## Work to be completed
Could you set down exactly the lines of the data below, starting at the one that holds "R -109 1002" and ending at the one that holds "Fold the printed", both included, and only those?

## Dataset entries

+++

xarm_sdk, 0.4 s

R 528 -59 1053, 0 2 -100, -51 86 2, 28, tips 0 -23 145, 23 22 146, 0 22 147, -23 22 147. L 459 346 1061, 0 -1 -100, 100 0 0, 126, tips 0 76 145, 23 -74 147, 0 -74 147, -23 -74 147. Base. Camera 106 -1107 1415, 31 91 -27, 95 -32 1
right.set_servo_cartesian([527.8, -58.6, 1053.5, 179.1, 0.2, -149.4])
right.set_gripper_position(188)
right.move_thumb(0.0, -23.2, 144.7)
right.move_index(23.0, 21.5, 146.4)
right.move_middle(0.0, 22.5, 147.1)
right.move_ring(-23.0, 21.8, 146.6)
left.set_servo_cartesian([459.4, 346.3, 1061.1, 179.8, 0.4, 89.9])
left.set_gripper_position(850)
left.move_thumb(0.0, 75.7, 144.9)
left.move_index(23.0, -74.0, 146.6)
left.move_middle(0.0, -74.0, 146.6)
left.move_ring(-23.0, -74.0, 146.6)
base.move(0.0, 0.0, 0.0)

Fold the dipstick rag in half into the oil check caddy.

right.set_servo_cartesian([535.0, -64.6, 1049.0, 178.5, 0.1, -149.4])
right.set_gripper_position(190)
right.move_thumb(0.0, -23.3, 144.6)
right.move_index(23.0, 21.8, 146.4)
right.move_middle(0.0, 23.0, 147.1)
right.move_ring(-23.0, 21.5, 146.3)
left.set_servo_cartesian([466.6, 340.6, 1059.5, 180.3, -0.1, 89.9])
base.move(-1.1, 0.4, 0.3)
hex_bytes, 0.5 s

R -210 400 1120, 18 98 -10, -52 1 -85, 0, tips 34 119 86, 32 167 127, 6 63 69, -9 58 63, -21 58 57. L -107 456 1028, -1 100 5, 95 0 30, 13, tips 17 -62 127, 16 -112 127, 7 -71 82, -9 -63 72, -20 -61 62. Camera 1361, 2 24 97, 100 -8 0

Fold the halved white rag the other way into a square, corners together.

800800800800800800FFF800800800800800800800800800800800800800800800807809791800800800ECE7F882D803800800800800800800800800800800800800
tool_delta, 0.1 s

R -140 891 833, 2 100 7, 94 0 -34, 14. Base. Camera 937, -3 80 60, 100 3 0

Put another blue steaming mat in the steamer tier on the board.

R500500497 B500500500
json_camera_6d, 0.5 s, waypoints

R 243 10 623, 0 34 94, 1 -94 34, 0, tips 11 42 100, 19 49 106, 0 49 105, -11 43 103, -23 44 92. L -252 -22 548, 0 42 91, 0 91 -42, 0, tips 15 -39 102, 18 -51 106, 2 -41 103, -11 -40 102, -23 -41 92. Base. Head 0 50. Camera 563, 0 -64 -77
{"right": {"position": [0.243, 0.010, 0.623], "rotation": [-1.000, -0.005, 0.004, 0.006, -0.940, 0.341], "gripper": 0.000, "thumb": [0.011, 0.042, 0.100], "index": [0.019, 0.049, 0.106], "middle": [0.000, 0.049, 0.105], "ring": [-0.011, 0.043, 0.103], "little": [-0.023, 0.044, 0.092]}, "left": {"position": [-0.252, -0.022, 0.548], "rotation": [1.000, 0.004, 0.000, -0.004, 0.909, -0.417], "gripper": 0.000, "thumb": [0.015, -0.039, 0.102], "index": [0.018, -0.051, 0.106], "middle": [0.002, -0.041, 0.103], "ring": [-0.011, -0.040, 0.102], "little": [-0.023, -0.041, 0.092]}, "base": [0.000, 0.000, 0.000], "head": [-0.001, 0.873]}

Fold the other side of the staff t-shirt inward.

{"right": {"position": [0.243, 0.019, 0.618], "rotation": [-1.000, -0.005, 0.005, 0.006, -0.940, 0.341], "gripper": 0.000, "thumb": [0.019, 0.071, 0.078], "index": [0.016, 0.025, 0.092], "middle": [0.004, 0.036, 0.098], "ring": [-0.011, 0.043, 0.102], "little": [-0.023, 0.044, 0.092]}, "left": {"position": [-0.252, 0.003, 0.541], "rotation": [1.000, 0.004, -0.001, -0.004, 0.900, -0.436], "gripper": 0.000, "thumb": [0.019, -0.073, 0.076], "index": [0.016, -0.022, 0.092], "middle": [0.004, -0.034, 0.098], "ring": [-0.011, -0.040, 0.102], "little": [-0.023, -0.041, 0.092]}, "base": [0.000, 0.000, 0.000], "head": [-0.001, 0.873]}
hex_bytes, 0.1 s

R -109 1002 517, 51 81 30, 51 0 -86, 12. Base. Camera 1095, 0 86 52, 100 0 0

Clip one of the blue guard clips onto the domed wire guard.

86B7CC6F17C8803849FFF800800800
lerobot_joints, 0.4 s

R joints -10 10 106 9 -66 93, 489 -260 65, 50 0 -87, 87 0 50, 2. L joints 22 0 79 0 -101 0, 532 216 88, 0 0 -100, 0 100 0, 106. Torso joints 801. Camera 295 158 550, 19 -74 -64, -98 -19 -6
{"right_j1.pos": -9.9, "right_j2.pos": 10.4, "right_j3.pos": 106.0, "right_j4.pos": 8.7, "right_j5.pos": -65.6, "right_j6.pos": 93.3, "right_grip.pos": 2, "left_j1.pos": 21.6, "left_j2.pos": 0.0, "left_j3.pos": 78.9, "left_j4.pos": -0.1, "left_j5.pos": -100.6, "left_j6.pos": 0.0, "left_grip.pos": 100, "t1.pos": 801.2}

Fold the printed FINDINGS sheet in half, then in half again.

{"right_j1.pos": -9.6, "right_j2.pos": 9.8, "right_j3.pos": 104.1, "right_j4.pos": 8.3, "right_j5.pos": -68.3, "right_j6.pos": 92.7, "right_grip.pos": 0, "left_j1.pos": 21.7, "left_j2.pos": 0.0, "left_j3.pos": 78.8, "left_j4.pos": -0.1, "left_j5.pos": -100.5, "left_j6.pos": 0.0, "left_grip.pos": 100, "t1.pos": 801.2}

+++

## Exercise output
R -109 1002 517, 51 81 30, 51 0 -86, 12. Base. Camera 1095, 0 86 52, 100 0 0

Clip one of the blue guard clips onto the domed wire guard.

86B7CC6F17C8803849FFF800800800
lerobot_joints, 0.4 s

R joints -10 10 106 9 -66 93, 489 -260 65, 50 0 -87, 87 0 50, 2. L joints 22 0 79 0 -101 0, 532 216 88, 0 0 -100, 0 100 0, 106. Torso joints 801. Camera 295 158 550, 19 -74 -64, -98 -19 -6
{"right_j1.pos": -9.9, "right_j2.pos": 10.4, "right_j3.pos": 106.0, "right_j4.pos": 8.7, "right_j5.pos": -65.6, "right_j6.pos": 93.3, "right_grip.pos": 2, "left_j1.pos": 21.6, "left_j2.pos": 0.0, "left_j3.pos": 78.9, "left_j4.pos": -0.1, "left_j5.pos": -100.6, "left_j6.pos": 0.0, "left_grip.pos": 100, "t1.pos": 801.2}

Fold the printed FINDINGS sheet in half, then in half again.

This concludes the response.